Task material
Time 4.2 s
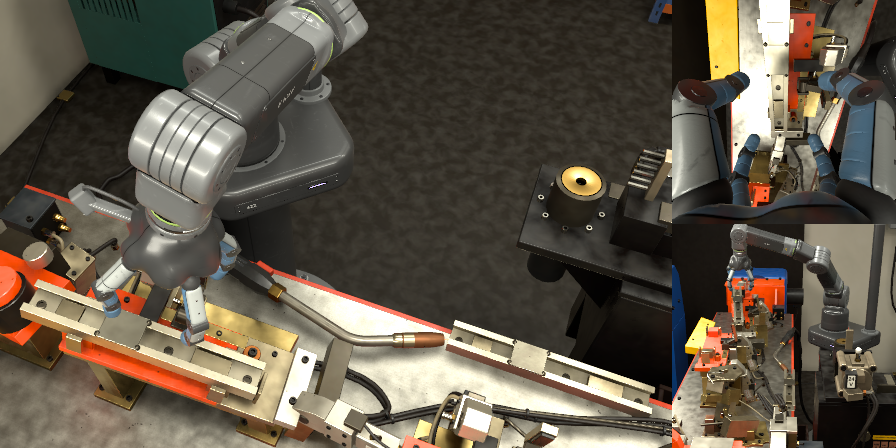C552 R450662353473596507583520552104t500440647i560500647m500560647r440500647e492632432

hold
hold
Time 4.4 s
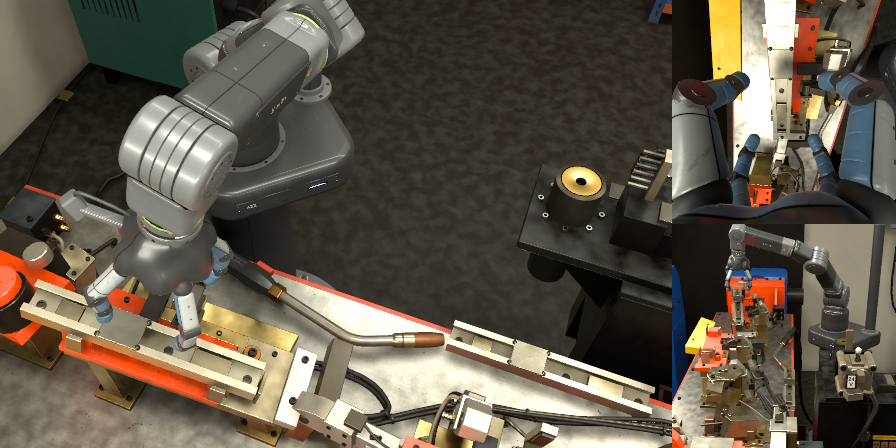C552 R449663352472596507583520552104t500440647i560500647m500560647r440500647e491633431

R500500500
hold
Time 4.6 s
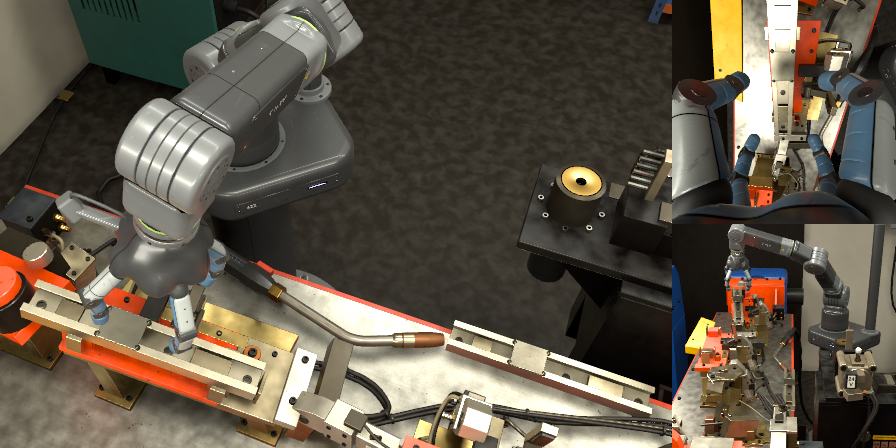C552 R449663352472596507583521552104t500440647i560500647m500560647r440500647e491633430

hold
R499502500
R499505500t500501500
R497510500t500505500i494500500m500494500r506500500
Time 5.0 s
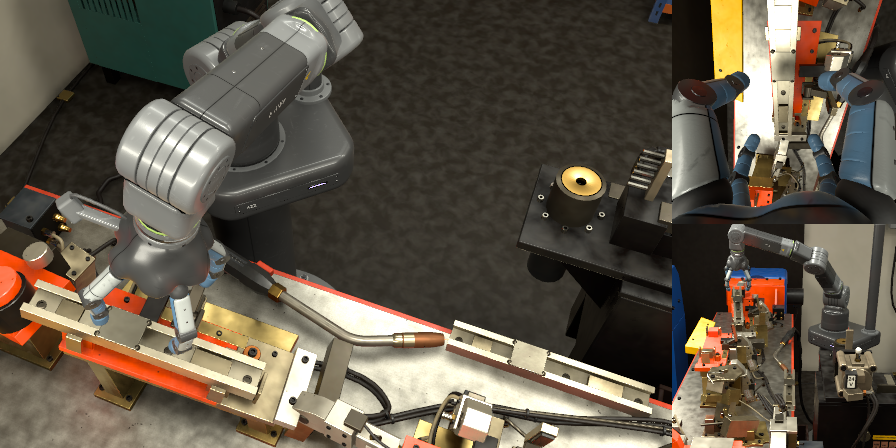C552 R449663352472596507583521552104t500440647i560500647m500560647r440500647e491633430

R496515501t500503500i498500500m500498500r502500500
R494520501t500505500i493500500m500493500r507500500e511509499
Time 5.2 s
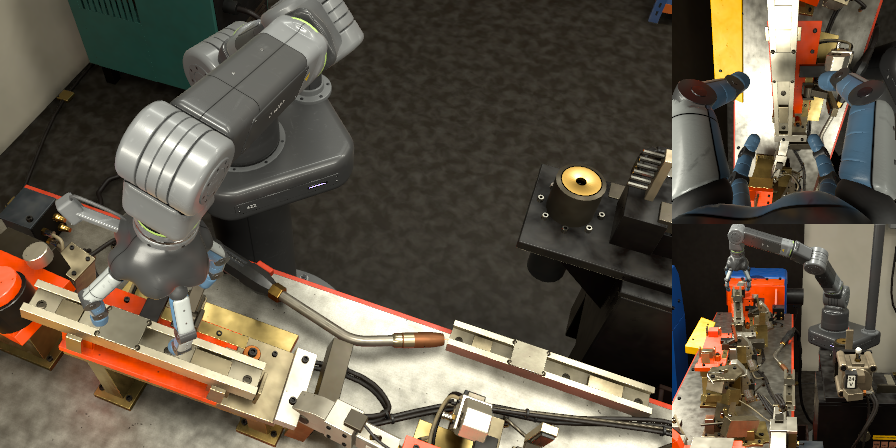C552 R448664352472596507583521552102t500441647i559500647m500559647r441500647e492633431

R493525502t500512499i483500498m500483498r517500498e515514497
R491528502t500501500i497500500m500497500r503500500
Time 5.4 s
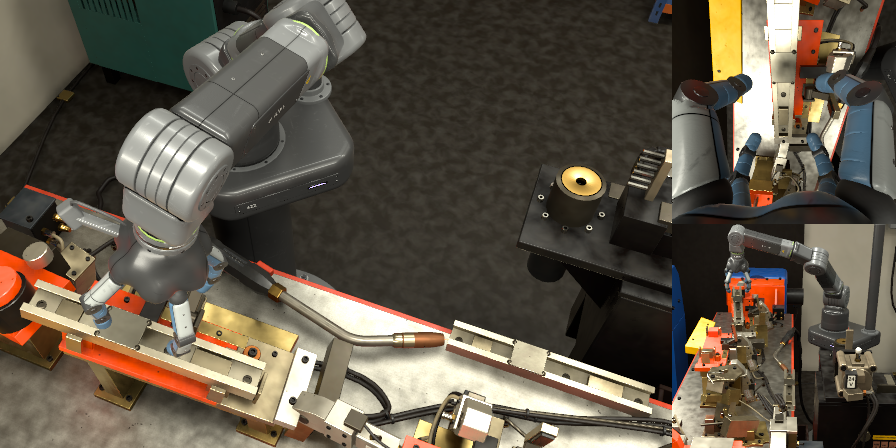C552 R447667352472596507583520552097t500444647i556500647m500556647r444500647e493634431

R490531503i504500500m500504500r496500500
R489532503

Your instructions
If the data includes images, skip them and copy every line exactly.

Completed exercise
Time 4.2 s
C552 R450662353473596507583520552104t500440647i560500647m500560647r440500647e492632432

hold
hold
Time 4.4 s
C552 R449663352472596507583520552104t500440647i560500647m500560647r440500647e491633431

R500500500
hold
Time 4.6 s
C552 R449663352472596507583521552104t500440647i560500647m500560647r440500647e491633430

hold
R499502500
R499505500t500501500
R497510500t500505500i494500500m500494500r506500500
Time 5.0 s
C552 R449663352472596507583521552104t500440647i560500647m500560647r440500647e491633430

R496515501t500503500i498500500m500498500r502500500
R494520501t500505500i493500500m500493500r507500500e511509499
Time 5.2 s
C552 R448664352472596507583521552102t500441647i559500647m500559647r441500647e492633431

R493525502t500512499i483500498m500483498r517500498e515514497
R491528502t500501500i497500500m500497500r503500500
Time 5.4 s
C552 R447667352472596507583520552097t500444647i556500647m500556647r444500647e493634431

R490531503i504500500m500504500r496500500
R489532503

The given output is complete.